If it be as truthfully as it has been happily expressed by the prince of dramatic Poets, that
'He who has no music in his soul
Is fit for treasons, stratagems, and spoils,'
it should be a paramount duty with every one who loves his species, and cultivates a generous philanthropy, to patronize every effort to diffuse widely through society, Poetry of genuine character, and to cultivate a taste for it as an element of a literary, religious, and moral education. We commend, as a standard of appreciation of the true character of the gifts of the Poetic Muse, the following critique from Sheffield, Duke of Buckingham:
''Tis not a flash of fancy, which sometimes,
Dazzling our minds, sets off the slightest rhymes,
Bright as a blaze, but in a moment done;
True wit is everlasting, like the sun,
Which, though sometimes behind a cloud retired,
Breaks out again, and is by all admired.
Number and rhyme, and that harmonious sound
Which not the nicest ear with harshness wound,
Are necessary, yet but vulgar arts;
And all in rain these superficial parts
Contribute to the structure of the whole,
Without a genius too—for that's the soul;
A spirit which inspires the work throughout,
As that of Nature moves the world about;
A flame that glows amidst conceptions fit;
E'en something of divine, and more than wit;
Itself unseen, yet all things by it shown,
Describing all men, but described by none.'
We neither intend nor desire to institute any invidious comparisons between Old Britain and Young America. We are one people—one in blood, one literature, one faith, one religion, in fact or in profession. Our language girdles the whole earth. Our science and our religion more or less enlighten every land, as our sails whiten every sea, and our commerce, in some degree, enriches every people.
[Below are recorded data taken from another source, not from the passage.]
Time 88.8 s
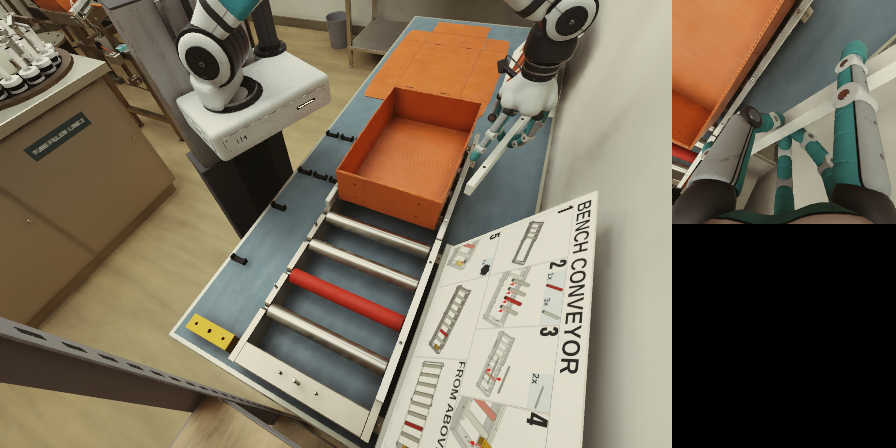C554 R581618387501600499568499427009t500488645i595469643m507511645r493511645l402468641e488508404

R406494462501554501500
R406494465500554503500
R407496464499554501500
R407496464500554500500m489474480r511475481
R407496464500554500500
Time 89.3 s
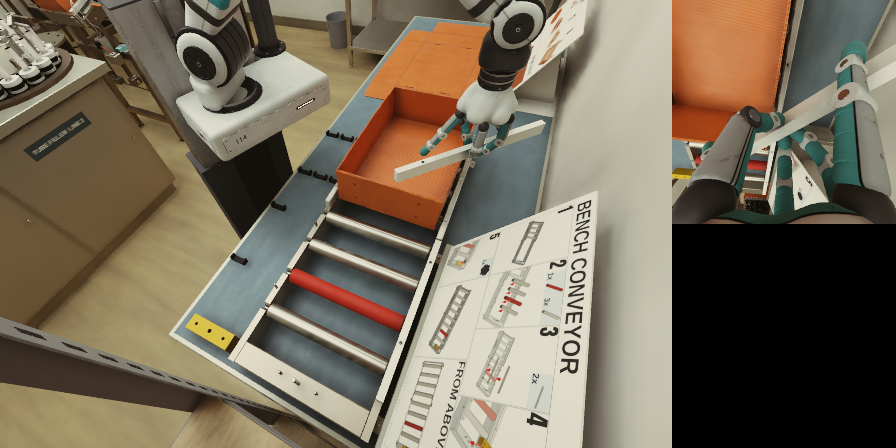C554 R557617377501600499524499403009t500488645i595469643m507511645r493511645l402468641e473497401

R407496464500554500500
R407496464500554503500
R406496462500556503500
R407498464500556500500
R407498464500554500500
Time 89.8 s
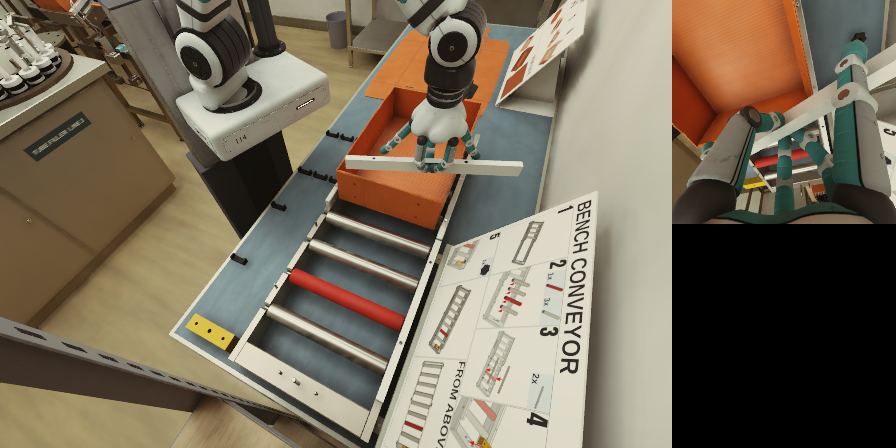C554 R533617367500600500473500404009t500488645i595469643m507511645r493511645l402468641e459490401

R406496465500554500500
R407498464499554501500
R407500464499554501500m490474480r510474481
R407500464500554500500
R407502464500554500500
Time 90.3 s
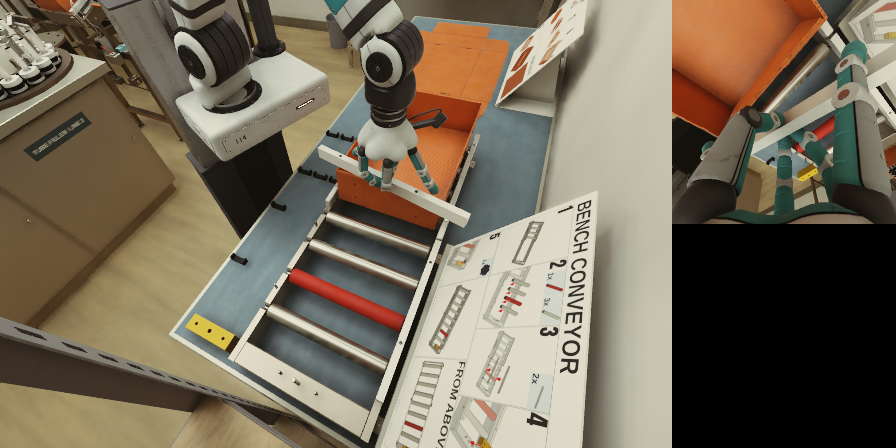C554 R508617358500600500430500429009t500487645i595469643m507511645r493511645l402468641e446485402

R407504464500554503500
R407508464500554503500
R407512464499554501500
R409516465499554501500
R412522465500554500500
There is a magnanimity, a benevolence, a philanthropy, in English Poetry, whether the Muse be English, Scotch, Irish, or American, that thrills the social nerve and warms the kindred hearts of all who think, or speak, or dream in our vernacular. The pen of the gifted Bard is more puissant than the cannon's thundering roar or the warrior's glittering sword; and the soft, sweet melodies of English Poetry, gushing from a Christian Muse, are Heaven's sovereign specifics for a wounded spirit and an aching heart!